Fin de la saison des publications

«Deux éléments limitent l’impact de cette annonce», nuancent les économistes chez le courtier Aurel BGC.

Selon eux, «elle ne relance pas le risque systémique dans la zone euro» et la perspective sur la note étant stable, cela «milite pour son maintien dans les deux prochaines années».

Les investisseurs ont davantage réagi au rapport sur l'emploi, en accusant brièvement le coup après des chiffres meilleurs que prévu.

Le taux de chômage aux Etats-Unis a légèrement augmenté en octobre mais les créations d'emplois ont affiché une progression exceptionnelle après la fermeture des services administratifs pendant la crise budgétaire.

«Le marché peut penser après ces chiffres que la Fed va devoir agir plus rapidement que ce qui était anticipé», souligne M. Murail, qui ajoute que sur le moyen terme la hausse des créations d'emploi est une bonne nouvelle pour les investisseurs, d'où la réaction contrastée à cet indicateur.

Les investisseurs savent en effet que la Réserve fédérale américaine (Fed) va réduire dans les prochains mois son immense soutien à l'économie une fois que l'économie sera vraiment repartie.

Par ailleurs, le moral des ménages américains a connu une baisse surprise en novembre, selon la première estimation publiée vendredi par l'Université du Michigan. De leur côté, les revenus des ménages aux Etats-Unis ont augmenté bien plus vite que leurs dépenses en septembre.

Parmi les valeurs, Numericable a bondi (+14,92% à 28,50 euros) pour son entrée en Bourse. L'offre a été massivement souscrite et le prix d'introduction avait été fixé au plus haut de la fourchette indicative, à 24,80 euros.

«L'action s'est bien comportée à un moment où le marché est un peu plus difficile. C'est un succès d'autant que le prix d'introduction s'est fait dans le haut de la fourchette», estime M. Murail.

De leur côté, les valeurs bancaires se sont repliées après la dégradation de la note française, en dépit de l'assurance donnée par S&P qu'elles n'étaient pas menacées d'une décision similaire. BNP Paribas a perdu 0,97% à 53,10 euros, Crédit Agricole 0,46% à 9,12 euros et Société Générale 2,34% à 40,77 euros.

Areva a gagné 1,87% à 18,51 euros.

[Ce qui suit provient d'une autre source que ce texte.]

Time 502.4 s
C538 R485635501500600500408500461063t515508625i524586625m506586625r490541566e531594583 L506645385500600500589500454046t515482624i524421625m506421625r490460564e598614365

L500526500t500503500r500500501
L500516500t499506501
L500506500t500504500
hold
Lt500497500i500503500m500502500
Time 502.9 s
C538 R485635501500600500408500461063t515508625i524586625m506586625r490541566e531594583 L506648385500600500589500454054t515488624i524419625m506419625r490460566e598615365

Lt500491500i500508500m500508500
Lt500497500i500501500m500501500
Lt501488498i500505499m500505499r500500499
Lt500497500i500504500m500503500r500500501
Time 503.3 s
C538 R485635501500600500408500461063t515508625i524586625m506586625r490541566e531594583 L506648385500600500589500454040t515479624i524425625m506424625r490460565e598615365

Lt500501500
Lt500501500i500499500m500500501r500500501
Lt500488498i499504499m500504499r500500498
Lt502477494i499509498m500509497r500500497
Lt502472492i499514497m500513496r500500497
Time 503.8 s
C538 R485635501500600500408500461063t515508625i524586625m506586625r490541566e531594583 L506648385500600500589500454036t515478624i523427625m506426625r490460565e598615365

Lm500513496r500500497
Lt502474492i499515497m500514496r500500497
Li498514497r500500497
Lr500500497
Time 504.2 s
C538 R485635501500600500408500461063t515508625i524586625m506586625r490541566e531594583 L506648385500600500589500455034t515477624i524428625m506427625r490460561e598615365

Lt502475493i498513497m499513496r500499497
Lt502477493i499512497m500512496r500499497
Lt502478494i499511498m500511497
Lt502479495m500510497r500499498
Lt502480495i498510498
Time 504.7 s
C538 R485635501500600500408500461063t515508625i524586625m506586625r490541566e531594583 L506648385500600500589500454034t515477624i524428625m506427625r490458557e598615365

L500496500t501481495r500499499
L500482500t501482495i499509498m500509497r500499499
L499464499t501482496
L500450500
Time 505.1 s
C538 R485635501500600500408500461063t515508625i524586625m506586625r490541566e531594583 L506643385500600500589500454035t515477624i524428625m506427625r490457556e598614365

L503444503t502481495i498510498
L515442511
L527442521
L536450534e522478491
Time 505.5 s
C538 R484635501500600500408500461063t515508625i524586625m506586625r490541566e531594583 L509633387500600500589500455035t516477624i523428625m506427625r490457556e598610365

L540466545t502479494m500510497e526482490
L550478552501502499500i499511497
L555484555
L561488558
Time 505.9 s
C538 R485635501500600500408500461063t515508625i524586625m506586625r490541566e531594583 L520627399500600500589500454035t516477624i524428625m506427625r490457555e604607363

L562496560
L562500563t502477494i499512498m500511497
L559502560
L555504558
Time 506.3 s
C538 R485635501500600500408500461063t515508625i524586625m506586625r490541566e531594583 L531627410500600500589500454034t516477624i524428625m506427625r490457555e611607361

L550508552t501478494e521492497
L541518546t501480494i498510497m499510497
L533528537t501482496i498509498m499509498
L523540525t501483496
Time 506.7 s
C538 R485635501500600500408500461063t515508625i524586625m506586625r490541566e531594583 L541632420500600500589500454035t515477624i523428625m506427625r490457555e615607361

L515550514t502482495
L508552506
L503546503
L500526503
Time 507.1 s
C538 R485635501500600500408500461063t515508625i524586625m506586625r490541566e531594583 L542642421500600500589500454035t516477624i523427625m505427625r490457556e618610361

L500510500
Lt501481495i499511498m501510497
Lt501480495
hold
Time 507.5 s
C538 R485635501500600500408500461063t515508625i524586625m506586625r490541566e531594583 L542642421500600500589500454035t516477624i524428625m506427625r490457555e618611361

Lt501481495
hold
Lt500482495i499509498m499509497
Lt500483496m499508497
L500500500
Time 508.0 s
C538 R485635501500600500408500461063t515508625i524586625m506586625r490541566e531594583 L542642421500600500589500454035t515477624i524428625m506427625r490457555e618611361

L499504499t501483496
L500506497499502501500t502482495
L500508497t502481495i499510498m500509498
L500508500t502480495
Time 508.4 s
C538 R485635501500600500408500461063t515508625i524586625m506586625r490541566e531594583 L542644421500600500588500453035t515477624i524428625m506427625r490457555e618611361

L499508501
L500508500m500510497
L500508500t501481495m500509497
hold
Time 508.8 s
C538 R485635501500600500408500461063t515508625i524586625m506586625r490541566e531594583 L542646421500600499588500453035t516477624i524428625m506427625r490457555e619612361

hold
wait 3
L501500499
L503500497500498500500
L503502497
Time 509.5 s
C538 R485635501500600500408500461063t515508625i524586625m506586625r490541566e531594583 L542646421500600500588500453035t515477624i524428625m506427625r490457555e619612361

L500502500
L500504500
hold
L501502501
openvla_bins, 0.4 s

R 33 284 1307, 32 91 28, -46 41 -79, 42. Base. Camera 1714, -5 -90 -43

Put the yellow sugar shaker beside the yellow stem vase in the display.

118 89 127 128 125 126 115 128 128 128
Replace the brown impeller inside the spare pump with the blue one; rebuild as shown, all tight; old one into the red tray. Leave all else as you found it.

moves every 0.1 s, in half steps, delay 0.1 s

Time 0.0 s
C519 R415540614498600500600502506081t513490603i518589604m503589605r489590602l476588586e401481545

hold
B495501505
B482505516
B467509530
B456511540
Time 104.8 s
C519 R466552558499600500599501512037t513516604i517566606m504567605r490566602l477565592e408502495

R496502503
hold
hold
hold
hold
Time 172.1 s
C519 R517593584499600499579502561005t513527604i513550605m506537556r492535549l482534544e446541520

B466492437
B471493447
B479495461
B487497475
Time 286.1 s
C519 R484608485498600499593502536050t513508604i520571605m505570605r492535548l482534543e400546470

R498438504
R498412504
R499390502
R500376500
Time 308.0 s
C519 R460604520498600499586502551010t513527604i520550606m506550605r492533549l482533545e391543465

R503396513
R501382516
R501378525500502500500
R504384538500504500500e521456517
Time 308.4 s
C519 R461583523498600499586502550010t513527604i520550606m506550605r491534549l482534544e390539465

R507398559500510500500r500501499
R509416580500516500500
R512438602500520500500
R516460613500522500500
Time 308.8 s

Le groupe a remporté un contrat de 1,25 milliard d'euros pour terminer la construction du réacteur inachevé Angra 3 au Brésil.

TF1 a pris 1,27% à 14,30 euros. Le groupe a contenu la baisse de ses recettes publicitaires au troisième trimestre.

En revanche, Bolloré a chuté (-7,22% à 399,90 euros) après une forte hausse depuis le début de l'année.

JCDecaux a perdu 2,09% à 28,40 euros après l'annonce d'un chiffre d'affaires en légère baisse de 0,7% au troisième trimestre.

Vallourec a lâché 3,25% à 42,17 euros en dépit d'une hausse de son bénéfice net de 29% au troisième trimestre et une confirmation de ses objectifs 2013.

Wendel a perdu 0,97% à 101,85 euros après avoir enregistré une baisse de 0,7% de son chiffre d'affaires consolidé au troisième trimestre.

Enfin, Le Noble Age a fortement progressé de 3,19% à 13,90 euros après un chiffre d'affaires en hausse de 7,8% au troisième trimestre.